On Jul 9, 2013, at 10:38 AM, Peter Cock wrote:
...
On Tue, Jul 9, 2013 at 5:53 PM, Robert Baertsch <rbaertsc@ucsc.edu> wrote:
...
On Jul 8, 2013, at 3:33 PM, Peter Cock wrote:
...
The tools available in Galaxy are written in a range
of languages including C, Perl, R, etc. Yes, some are in Python,
but of those most are independent of Galaxy and can be used
separately from Galaxy.
the helper function would have to ported to R. We are talking
about how galaxy compressed data. Once we decide that, we
can determine how to best implement it.
Individual tools called from Galaxy read and create the files -
and we can't usually control them at this level (modifying them all
to call a Galaxy managed file open mechanism is not an option).
...
Proposal: Do not treat compressed data as a separate data type.
Treat it as an independent attribute that can be applied to any data.
Otherwise you will have to create a gzipped , zip and bz2 type for
every type that you want to compress.
That's what I've been saying - the fact that some people are
already using a new gzipped FASTQ format within their Galaxy
instances is practical, but I view it as a short term solution only.
...
...
...
Encoding the gzip status in the datatype will create an explosion of
datatypes. Compression is not actually a datatype, it tells you nothing
about the content data that is stored in the file.

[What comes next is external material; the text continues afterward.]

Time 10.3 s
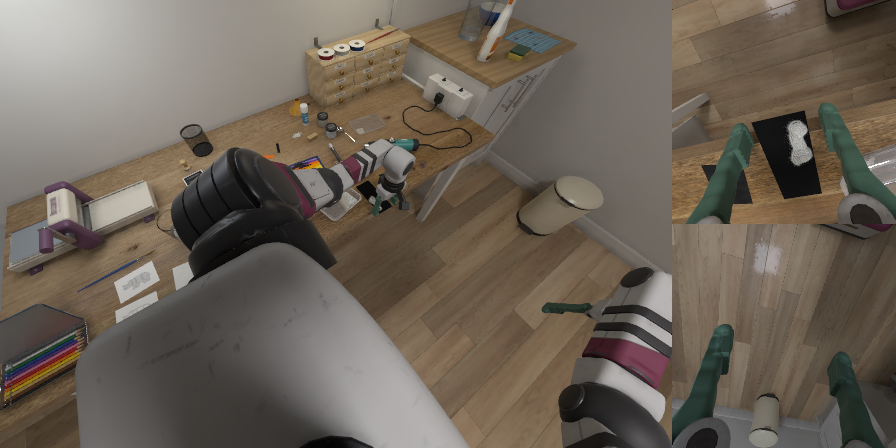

What we'd previously discussed was a dual system, holding
the file type as now (e.g. FASTA, SAM, GFF3, etc) and any
compression (e.g., None, normal GZIP, BGZF which is a
GZIP variant, BZIP2, etc).
What about tabular. Should we create tab.gz, tab.bz2 and tab.zip also?
Note ZIP is a bit different, as it is often a multiple file bundle -
it behaves differently from GZIP, BGZF, XY, BZIP2 etc in that
regard.
But otherwise, yes. As a specific example, the tabix tool used BGZF
compressed tabular data to combine compression and efficient
random access. This would be useful for many annotation files
(e.g. GTF, GFF3).
...
This will quickly get out of hand and create a mess for tool
developers that need to support all thees types.

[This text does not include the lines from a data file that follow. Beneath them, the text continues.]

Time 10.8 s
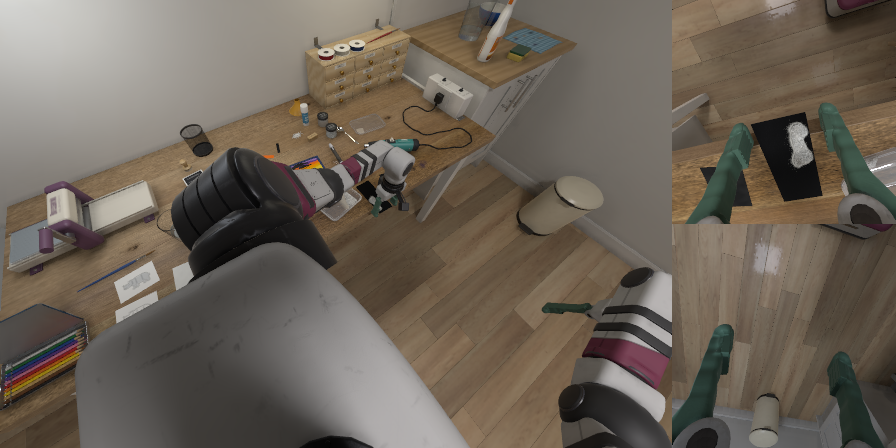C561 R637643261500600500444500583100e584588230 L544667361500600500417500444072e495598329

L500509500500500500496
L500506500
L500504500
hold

Why? Individual tool developers don't need to know if Galaxy
is keeping the original data file on disk compressed - unless
the tool XML says otherwise, Galaxy would hide this detail
and call the tool with an uncompressed input file.
(Unix named pipe which decompresses the file on the file would
be a potential alternative - but only if the tool XML was marked
up to say that an input could be streamed. The default must be
to assume potential random access to the input files)
...
The tool code and tool xml should be written to handle uncompressed
data and galaxy should handle the details of decompression. This
is not hard to do.
It isn't trivial either ;)
Peter